No, I'm not talking about online dating services or individual music tracks. eSingles are short (usually 30,000 words or less) eBooks, most often non-fiction. Amazon calls them Kindle Singles (hence the eSingles name); Apple calls them Quick Reads. There have been printed short stories and novellas almost since the birth of Gutenberg's printing press, but short non-fiction books haven't fared as well, especially in retail bookstores. There's an implicit connection in consumers' minds between the length of a book and its value: A thin book is simply worth less money than a thick one.
The manufacturing costs of books--printing and binding--are affected much less by the number of pages in a book with a given page size than they are by how many copies are printed and bound at a time. A 300-page book costs more than a 100-page book, but nowhere near three times as much. If consumers are predisposed to pay more for a bigger book, that makes the bigger book more profitable than a smaller one. The result is that publishers set word- and page-count targets for their authors that are intended to create bigger, higher-priced and more profitable books. In turn, the books are often padded out with unnecessary information--case histories, sidebars, interviews, etc., that may be interesting but that don't really contribute to the core value of the book. In other words, filler is added to increase the page count.
eBooks have changed how consumers perceive books, in that they no longer judge books by their cover (or, in this case, their size), and instead pay more attention to other factors: The author, subject and reviews. This has enabled eSingles to become viable. Seth Godin's The Domino Project, for example, publishes short non-fiction eBooks that are either primarily motivational or that focus on a single topic. Italy's 40Kbooks is bringing the same approach to fiction. Magazines and newspapers are publishing eSingles that either feature compilations of previously-published articles or new works; The U.K.'s The Guardian newspaper, for example, recently published an eSingle explaining how it broke the News International phone hacking story.

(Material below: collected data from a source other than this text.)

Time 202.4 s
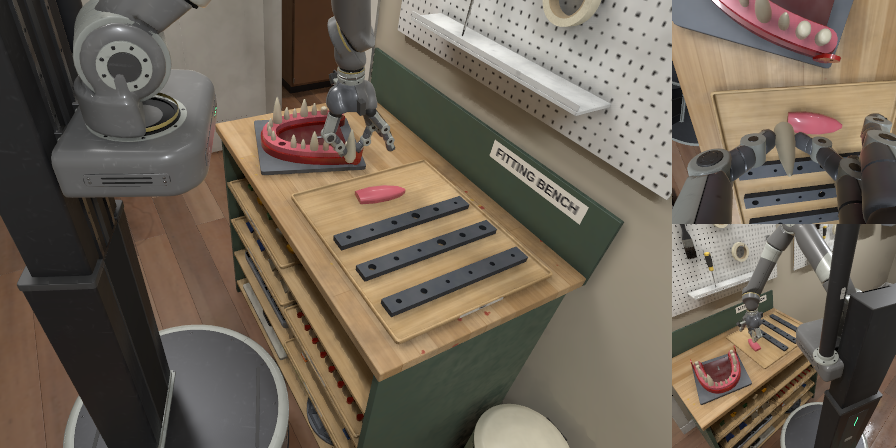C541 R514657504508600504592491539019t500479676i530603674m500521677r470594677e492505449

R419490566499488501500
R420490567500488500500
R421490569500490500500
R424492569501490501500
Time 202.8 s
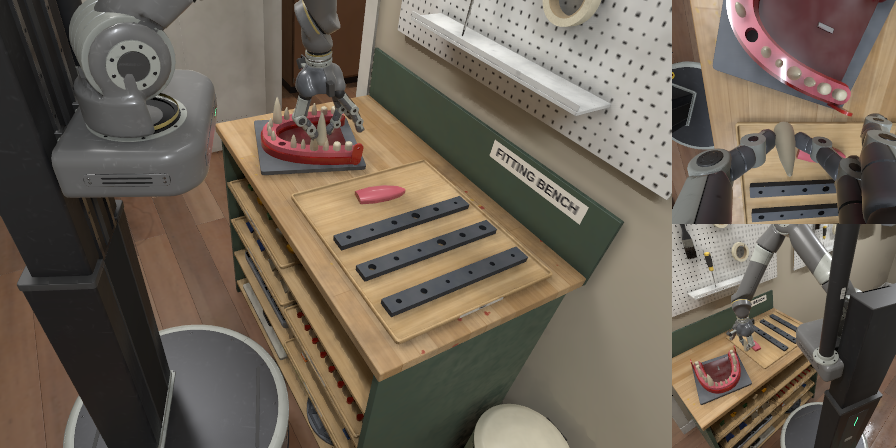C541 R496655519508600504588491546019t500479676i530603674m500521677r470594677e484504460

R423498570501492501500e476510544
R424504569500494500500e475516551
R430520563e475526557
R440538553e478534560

eSingles are generally less expensive than full-length eBooks--for example, they're typically priced between $1.99 and $7.99 at Amazon. Their short length means that they can be written, edited, designed and released much more quickly than full-length titles. That means that they can be more current than full-length titles from the "Big 6" trade publishers, which often take a year or more to get from submission of the manuscript into the hands of consumers as a printed book. Also, both writers and publishers can spread their risks across far more titles; a writer could potentially write and publish as many as four eSingles a year, vs. one full-length title.

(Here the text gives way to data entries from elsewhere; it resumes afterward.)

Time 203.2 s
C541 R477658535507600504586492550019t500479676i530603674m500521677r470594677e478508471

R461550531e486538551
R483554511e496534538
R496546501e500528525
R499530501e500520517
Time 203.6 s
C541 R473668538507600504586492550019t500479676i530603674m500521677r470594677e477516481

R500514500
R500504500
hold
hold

Another factor in favor of eSingles, especially for self-publishing authors, is the aggressive royalty that they can get. Amazon, for example, will pay as much as a 70% royalty on each eBook sold, depending on the price and whether or not it gets exclusivity. Given that the Big 6 typically pay only 12% to 15% of the wholesale price to authors, self-publishing authors can make significantly more per copy, even at a much lower sales price.
Here's an example:
$19.99 eBook sold on agency terms (30% to reseller) = $13.99 wholesale price
15% author's royalty (before exclusions and deductions) = $2.10 per copy
$6.99 eSingle sold exclusively through Amazon with 70% royalty = $4.89 per copy
In this example, the author/self-publisher will have to pay all the costs of copyediting and design, but will still end up making substantially more money. That's why I believe that authors will gravitate to eSingles, non-conventional book publishers will embrace them, and "old line" publishers will be forced to respond.